Gatha Ahunavad, 1379 Yz.
On 19th August, we Parsis will celebrate our New Year with traditional gaiety, visiting Agiaries and Atash Behrams, going to see comic theatricals, eating Pulao Dal, sali boti, patra-ni-machhi and wishing one another ‘Pateti Mubarak’. Newspapers will diligently carry small reports on the celebrations, perhaps with a photograph of a happy family posing in front of a fire temple; some will even wish their Parsi readers on the occasion. As the 18th night turns to 19th, mobile phones will buzz with SMS activity revolving around the word Pateti. Thus for a great majority of Parsis and non-Parsis, then, Pateti is a moment of rejoicing that is synonymous with the New Year. But is this all correct?
Pateti is not, in fact, the New Year. It is the last day of the closing year, while the following day, Navroze, is the first day of the next. The word ‘Pateti’ is derived from the Pazend Patet, meaning ‘repentance’. And since Pateti is the Day of Repentance, surely it is paradoxical to wish someone ‘Pateti Mubarak’?
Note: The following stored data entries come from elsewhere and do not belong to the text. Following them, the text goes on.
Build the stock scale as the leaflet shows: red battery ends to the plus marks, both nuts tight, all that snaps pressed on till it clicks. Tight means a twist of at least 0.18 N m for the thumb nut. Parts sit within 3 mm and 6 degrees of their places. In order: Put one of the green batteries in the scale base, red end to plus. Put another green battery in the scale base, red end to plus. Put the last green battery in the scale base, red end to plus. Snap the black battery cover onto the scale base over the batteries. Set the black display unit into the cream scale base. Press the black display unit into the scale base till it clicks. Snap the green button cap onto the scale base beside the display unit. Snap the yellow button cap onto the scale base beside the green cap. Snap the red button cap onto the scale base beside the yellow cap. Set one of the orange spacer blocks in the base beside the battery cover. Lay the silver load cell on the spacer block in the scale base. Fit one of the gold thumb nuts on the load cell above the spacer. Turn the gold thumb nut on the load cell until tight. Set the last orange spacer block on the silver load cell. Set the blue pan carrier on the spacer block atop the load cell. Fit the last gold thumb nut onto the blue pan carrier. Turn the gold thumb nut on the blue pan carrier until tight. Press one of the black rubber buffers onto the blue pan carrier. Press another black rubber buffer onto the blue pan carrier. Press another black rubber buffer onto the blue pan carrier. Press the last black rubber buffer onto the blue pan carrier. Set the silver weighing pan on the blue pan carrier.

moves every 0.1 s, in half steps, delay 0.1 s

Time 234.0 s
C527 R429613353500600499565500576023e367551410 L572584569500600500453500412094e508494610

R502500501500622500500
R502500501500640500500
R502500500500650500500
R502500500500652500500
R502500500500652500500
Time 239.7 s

To understand this paradox, we must understand what Patet, loosely translated as repentance or regret for some act of wrongdoing or sin, really is. But how is sin defined? Given that the Parsis lay much store by ‘good thoughts, good words, and good deeds’, any action that contravenes these ideals must be deemed a sin, an offence against the good. But what, then, is the ‘good’? Is it human-defined and subject to changes of circumstance and perception, or is it divinely ordained and immutable?
The answer to that is found in the Patet Pashemani or Prayer of Repentance, as also in the Gathas. The Patet says: “Ahuramazda khodae gunah andar din paeda be kard i vehane poryotkaeshan gunah dashteh ested.” That is, “The Lord Ahura Mazda has decreed these as sins and they have been so written and followed by His lawgivers in deed and example.” The Gathas say: “Atcha hoi schantu manangha…erezush patho yam daenam ahuro saoshyanto dadat.” That is: “The Saoshyants, religious teachers, shall indeed teach the real paths of the religion, paths that have been given to them by Ahura Mazda Himself-to him (man)” (Yasna 53.2, Gatha Vahishtoisht).
Thus ‘good’ and ‘evil’ are defined by God: although eternal, their forms may change from era to era. Humans have been given the ‘real paths’ by the Lord Himself, and if they choose wilfully to go astray and come into sin, there is no alternative but to offer Patet.
The concept of Patet is also closely linked to the concept of Khuda or Khodae, loosely and inaccurately translated as ‘god’. The Khuda is the personal spiritual guide of every man and woman, nominated by the Lord to oversee his or her progress. The Khuda is the controller of a person’s destiny, deciding how to shower upon him or her that sequence of joys and sorrows, elation and frustrations that we call fate.
It is important to understand that the Khuda is not the creator or originator of destiny, which is formed by the person’s own thoughts, words and deeds. The Khuda may be seen, rather, as an accountant desperately trying to balance the two sides of the ledger, the accounts of good and evil that a person draws up along the route of life. Should the debit side prevail, the person would inevitably suffer grief; on the other hand, if the credit side outweighs the other, the entitlement of happiness results.
By offering Patet, a person says, “I admit that I have committed a sin, and that I therefore deserve and will surely be given retribution. But I pray that the retribution is such that I might easily and willingly bear it. I pray to my Khuda to grant me the spiritual strength to avoid falling into the same error again.”
Our question as to why Parsis should wish each other ‘Pateti Mubarak’ still remains unanswered. The answer to this is found in the last paragraph of the Patet, which says, “Pa neki sepasdar hom, az anai khorsand hom.” That is, “However much I thank the Lord for His goodness, it is not enough. Whatever trials and sorrows He may award, I accept happily: because in that lies my redemption.” This single sentence is the essence of Zoroastrian philosophy, the reason for the endless optimism and joie de vivre of the Parsi community.
Thus the authority and permission to wish Pateti Mubarak can be received only when the Parsi stands before the Holy Fire on the night preceding the new year, and with great humility and a feeling of abject submission, recites the Patet Pashemani prayer, owning up to the various transgressions which he may have committed during the year. He enters into a fresh covenant with the Lord, promising to live a purer Zoroastrian life in the coming year, at the same time asking the Lord for the strength and patience to bear the load of his past deeds. Having thus purged his body, mind and soul, the Parsi acquires the right to wish another Pateti Mubarak – thereby signifying that he has moved one step closer to redemption, content in the thought that his gracious spiritual guide will lead him towards the Path of Bliss and so to the Lord Himself.
May we all in the coming New Year become worthy of being called Parsi.